Stay true to pandas method chaining by using this logging accessor
pip install pandas-chained-logging
To quickly get started use our log
accessor with the message you want to log. This will print the message and return the dataframe.
In [1]: import pandas as pd
...: import pandas_chained_logging
...:
...: df = pd.DataFrame({"a": [1, 2, 3], "b": [4, 5, 6]})
...:
...: (
...: df
...: .assign(c=lambda x: x.a + x.b)
...: .log("We can log and chain!")
...: .assign(d=lambda x: x.a * x.b)
...: .log("We can log and chain again!")
...: .log("We can get the new shape and dtypes by using a callable")

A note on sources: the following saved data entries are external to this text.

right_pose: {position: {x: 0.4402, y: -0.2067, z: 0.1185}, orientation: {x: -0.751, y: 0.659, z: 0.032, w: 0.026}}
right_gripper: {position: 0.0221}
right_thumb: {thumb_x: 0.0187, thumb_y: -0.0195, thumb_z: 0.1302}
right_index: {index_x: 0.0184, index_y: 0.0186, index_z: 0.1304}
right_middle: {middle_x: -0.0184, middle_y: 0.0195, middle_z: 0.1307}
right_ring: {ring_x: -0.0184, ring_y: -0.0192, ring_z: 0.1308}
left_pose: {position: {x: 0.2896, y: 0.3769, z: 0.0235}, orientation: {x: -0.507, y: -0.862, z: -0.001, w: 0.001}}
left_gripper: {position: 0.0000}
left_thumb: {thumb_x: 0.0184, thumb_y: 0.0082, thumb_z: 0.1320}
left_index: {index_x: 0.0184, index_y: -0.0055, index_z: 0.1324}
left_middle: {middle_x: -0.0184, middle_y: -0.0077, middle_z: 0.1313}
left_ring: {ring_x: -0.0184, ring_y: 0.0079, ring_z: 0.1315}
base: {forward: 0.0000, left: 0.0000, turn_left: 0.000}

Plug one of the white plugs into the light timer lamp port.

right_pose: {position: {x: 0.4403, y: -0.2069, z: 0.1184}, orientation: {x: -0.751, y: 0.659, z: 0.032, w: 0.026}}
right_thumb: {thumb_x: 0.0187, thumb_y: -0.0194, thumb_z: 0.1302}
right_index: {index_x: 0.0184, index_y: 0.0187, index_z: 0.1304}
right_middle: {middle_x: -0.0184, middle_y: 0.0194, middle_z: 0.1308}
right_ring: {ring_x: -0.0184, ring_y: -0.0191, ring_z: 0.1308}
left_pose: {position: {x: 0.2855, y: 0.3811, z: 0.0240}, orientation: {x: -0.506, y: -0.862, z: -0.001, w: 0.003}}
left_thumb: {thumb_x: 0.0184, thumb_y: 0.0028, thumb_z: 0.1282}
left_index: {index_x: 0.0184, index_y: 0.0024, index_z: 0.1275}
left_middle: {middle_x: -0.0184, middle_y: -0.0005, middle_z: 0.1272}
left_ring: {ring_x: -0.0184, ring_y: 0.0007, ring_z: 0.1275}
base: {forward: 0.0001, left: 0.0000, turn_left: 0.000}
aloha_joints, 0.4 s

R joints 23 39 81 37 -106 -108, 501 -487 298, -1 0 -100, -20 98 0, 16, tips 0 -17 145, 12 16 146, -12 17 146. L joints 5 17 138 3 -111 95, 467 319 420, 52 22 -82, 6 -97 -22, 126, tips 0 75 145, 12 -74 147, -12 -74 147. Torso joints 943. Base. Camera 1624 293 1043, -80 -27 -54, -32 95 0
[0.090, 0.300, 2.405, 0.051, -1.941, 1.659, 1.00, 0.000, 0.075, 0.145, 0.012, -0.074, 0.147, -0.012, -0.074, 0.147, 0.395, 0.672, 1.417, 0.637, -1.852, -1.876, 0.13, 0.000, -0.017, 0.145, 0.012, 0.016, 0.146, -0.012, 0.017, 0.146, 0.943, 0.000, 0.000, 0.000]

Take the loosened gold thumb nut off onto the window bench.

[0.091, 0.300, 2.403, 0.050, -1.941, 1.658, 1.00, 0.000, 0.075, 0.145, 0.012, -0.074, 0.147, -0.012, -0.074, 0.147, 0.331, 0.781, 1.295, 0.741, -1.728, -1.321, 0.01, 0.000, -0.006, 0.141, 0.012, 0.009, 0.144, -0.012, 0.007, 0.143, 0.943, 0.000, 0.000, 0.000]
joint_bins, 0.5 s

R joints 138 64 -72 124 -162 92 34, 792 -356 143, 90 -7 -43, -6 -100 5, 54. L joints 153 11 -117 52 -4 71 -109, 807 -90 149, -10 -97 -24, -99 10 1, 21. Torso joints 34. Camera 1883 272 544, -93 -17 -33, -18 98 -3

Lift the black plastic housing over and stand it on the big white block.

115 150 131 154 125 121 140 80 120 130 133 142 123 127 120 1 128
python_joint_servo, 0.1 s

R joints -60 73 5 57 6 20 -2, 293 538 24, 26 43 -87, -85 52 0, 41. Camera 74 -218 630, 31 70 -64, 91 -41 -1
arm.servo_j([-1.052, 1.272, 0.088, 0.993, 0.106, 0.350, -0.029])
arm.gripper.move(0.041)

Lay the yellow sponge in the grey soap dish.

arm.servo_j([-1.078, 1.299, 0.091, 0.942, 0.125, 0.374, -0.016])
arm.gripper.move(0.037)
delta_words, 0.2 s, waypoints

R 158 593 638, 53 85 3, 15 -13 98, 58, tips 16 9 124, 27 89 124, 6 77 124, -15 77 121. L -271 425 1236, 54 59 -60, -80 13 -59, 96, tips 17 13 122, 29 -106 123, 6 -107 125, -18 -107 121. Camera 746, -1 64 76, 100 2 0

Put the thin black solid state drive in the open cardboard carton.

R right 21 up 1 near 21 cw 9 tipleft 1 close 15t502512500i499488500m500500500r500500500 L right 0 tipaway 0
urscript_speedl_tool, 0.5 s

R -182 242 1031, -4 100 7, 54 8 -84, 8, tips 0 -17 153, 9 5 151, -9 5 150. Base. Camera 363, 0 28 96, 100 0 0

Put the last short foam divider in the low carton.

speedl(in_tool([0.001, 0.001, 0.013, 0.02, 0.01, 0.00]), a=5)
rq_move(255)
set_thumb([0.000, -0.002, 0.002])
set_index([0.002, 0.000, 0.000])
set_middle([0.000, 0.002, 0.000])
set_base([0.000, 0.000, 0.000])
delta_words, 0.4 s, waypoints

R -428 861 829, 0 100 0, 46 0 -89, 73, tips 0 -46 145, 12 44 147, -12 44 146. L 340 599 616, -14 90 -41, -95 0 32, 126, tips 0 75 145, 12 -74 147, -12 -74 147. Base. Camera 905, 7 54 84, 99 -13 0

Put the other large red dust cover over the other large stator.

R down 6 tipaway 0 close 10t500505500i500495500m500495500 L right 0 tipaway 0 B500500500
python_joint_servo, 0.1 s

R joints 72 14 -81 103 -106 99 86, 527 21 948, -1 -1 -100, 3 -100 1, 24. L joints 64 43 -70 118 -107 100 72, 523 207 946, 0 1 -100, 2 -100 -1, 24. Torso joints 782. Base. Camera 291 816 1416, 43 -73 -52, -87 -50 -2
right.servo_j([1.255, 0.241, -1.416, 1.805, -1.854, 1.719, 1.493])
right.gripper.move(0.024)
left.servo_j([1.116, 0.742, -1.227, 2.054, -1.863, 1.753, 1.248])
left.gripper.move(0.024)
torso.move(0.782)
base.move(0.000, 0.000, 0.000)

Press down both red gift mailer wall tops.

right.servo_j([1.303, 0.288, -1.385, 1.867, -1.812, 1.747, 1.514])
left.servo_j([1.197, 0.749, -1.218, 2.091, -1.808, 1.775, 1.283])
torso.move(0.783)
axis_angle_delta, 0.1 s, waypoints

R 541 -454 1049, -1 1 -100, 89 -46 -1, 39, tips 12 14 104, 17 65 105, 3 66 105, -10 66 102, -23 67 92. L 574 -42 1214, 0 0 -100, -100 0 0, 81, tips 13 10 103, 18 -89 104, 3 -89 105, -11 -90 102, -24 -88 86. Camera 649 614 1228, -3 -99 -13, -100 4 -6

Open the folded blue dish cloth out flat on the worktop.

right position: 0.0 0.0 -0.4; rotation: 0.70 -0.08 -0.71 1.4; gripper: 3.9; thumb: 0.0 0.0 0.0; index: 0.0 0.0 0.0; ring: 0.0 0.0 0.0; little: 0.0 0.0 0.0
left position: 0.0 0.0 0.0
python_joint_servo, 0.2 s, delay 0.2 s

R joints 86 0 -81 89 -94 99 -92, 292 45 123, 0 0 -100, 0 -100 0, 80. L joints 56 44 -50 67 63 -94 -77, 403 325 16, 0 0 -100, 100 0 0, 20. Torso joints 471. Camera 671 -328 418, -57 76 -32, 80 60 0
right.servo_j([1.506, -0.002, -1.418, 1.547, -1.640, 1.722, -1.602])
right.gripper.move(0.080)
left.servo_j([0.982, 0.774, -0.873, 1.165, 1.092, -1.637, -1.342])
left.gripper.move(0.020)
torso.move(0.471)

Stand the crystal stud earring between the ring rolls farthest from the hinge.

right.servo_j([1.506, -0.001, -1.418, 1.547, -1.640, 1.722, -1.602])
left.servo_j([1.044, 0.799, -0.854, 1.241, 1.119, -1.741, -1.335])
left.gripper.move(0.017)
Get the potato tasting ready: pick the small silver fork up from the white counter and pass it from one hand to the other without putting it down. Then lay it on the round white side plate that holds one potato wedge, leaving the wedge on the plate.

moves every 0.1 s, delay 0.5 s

...: .log(lambda df: f"!\n{df.shape=}\n{df.dtypes=}")
...: )
We can log and chain!
We can log and chain again!
We can get the new shape and dtypes by using a callable
!
df.shape=(3, 4)
df.dtypes=a int64
b int64
c int64
d int64
dtype: object
Out[1]:
a b c d
0 1 4 5 4
1 2 5 7 10
2 3 6 9 18
To use a logger instead of print
you can configure the logger with the configure_logger
function.
In [1]: import logging
...: import pandas as pd
...: import pandas_chained_logging
...:
...: logger = logging.getLogger("my_logger")
...: sh = logging.StreamHandler()
...: formatter = logging.Formatter('%(asctime)s - %(name)s - %(levelname)s - %(message)s')
...: sh.setFormatter(formatter)
...: logger.addHandler(sh)
...: logger.setLevel("INFO")
...: pandas_chained_logging.configure_logger(logger)
...:
...: df = pd.DataFrame({"a": [1, 2, 3], "b": [4, 5, 6]})
...:
...: (
...: df
...: .assign(c=lambda x: x.a + x.b)
...: .log("We can log and chain!")
...: .assign(d=lambda x: x.a * x.b)
...: .log("We can log and chain again!")
...: .log("We can get the new shape and dtypes by using a callable")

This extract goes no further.